Fifteen years after the Global Financial Crisis: Recessions and Business Cycles in the History of Economic Thought

John Law’s idea of bank and his contemporaries’

Ito Seiichiro, Ohtsuki City College

John Law is known as the failed projector of the Mississippi System which ended with a disaster. In the history of economic thought his name has always been mentioned as representing the classical example of financial crisis. However, as it is also known, the idea of his project had its origin in his pamphlet of 1705, Money and Trade, and a manuscript entitled ‘Essay on a land bank’, which was written around the same time but edited and published by Antoin Murphy in 1994. Law’s idea of land bank in those writings was a part of the product of long discussion about money and banking in seventeenth century England. In the discussion about money he referred to John Locke, but it was, above all, land bank projectors of 1690s who provided the context of Law’s discourse on paper money. In Money and Trade Law gave a chapter for the analysis of the proposal of Hugh Chamberlen who was the most active and prolific proposal-writers of land bank.
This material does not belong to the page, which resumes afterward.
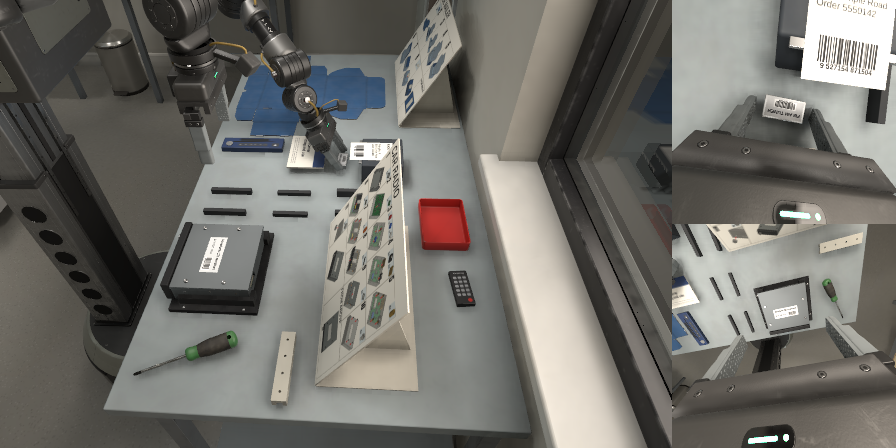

Law examined not only the system of land bank but also the functions and qualifications of money with the same vocabulary and logic as those of the land bank proposers in 1690s, including Chamberlen. Besides, around 1720 a number of pamphleteers on money and credit, such as John Cary, mentioned and examined Law’s project and theory. Neither Law nor those pamphleteers were simple inflationists, but they all seriously considered how to control their issue of bank notes under a well-organised management. With such a context of discussions on money and credit Law’s intention in his economic reflection will be more appropriately understood.